Medizinstudierende und Absolventen seit dem Jahr 2002
Jahr Studierende Studien-
anfänger
Absolventen
2002 1.652 263 145
2003 1.726 289 158
2004 1.720 264 198
2005 1.778 265 182
2006 1.824 260 193
2007 1.843 263 231
2008 1.859 272 233
2009 1.858 260 244
2010 1.702 260 232
Quelle: Ärztekammer Thüringen, Tabelle: Ärzte Zeitung

Mathias Wesser, Präsident der Thüringer Landesärztekammer, erhofft sich vom Programm einen Abbau von Vorurteilen: "Die Idee, junge Menschen mit dem Praxis- oder Klinikalltag vertraut zu machen, trägt mit Sicherheit dazu bei, den Übergang vom Studium in den Arbeitsalltag, von der Theorie zur Praxis, besser zu meistern und auch Freude am Arztberuf zu entwickeln."

Dies sei wichtig, so Wesser, um der Pharmaindustrie das Abwerben zu erschweren. Wie hoch die Wechselquote tatsächlich ist, wird in Thüringen zwar nicht erfasst. Bundesweit haben sich jedoch laut Bundesärztekammer zwischen 2001 und 2009 insgesamt 9182 Medizinabsolventen.

Das entspricht einen Anteil von zwölf Prozent, nach dem Studium, das immerhin eines der kostspieligsten für den Staat ist, gegen den Arztberuf entschieden.

Allgemeinarzt, ein "überforderter Generalist"

Die Ursachen dafür finden sich zum Teil bei den Universitäten selbst, die zwar Schulmedizin auf höchstem Niveau vermitteln - über alltägliche Probleme in einer Praxis aber nur wenig.

Hier setzt das Mentorenprogramm an. Es sei Teil einer langfristigen Strategie gegen den Ärztemangel, erklärt Wesser. Würde jeder der etwa 230 Medizinabsolventen der Uni Jena jedes Jahr auch in Thüringen praktizieren, wäre der Mangel vom Tisch.

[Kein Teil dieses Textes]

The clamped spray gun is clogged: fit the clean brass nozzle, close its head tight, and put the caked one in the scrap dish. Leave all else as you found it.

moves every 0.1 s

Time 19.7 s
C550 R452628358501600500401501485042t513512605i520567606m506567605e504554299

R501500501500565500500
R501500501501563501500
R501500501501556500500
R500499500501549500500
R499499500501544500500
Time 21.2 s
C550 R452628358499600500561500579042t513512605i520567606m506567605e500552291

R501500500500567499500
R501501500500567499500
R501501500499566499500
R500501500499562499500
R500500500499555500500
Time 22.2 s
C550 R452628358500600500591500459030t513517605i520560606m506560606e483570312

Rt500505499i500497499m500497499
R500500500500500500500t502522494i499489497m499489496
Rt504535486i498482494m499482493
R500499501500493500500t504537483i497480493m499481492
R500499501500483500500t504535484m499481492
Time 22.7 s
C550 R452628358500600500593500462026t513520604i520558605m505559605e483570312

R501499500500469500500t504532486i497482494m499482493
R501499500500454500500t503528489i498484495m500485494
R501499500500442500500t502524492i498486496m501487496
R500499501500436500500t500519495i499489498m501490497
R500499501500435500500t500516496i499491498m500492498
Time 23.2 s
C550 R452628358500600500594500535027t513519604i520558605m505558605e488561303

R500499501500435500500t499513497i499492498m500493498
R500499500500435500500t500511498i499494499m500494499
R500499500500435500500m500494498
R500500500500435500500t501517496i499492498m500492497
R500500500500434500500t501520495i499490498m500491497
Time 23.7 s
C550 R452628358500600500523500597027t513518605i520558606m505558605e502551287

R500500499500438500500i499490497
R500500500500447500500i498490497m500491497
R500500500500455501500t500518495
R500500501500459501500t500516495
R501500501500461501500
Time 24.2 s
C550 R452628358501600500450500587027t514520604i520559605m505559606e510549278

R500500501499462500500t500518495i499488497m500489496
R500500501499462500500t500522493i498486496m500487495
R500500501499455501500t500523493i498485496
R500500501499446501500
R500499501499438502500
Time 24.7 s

Es ist nicht das erste Projekt dieser Art im Freistaat. Das Institut für Allgemeinmedizin unter Professor Jochen Gensichen hat seinen Studenten bereits vor einem Jahr Hausärzte als Mentoren an die Seite gestellt.

Gerade in diesem Fachbereich ist die Skepsis sehr groß. Es herrscht das Klischee vom überforderten Generalisten. Das Programm der Ärztekammer ist nun für alle Fachbereiche angelegt.

Weitere Mentoren werden gesucht. Neben dem Einblick in den Berufsalltag sollen sie auch Fragen zur Studien- und Karriereplanung beantworten helfen. Die Vermittlung von Mentoren und Mentées organisiert die Landesärztekammer.

Im vergangenen Jahr waren 1702 Studierende in Thüringen im Fach Medizin eingeschrieben.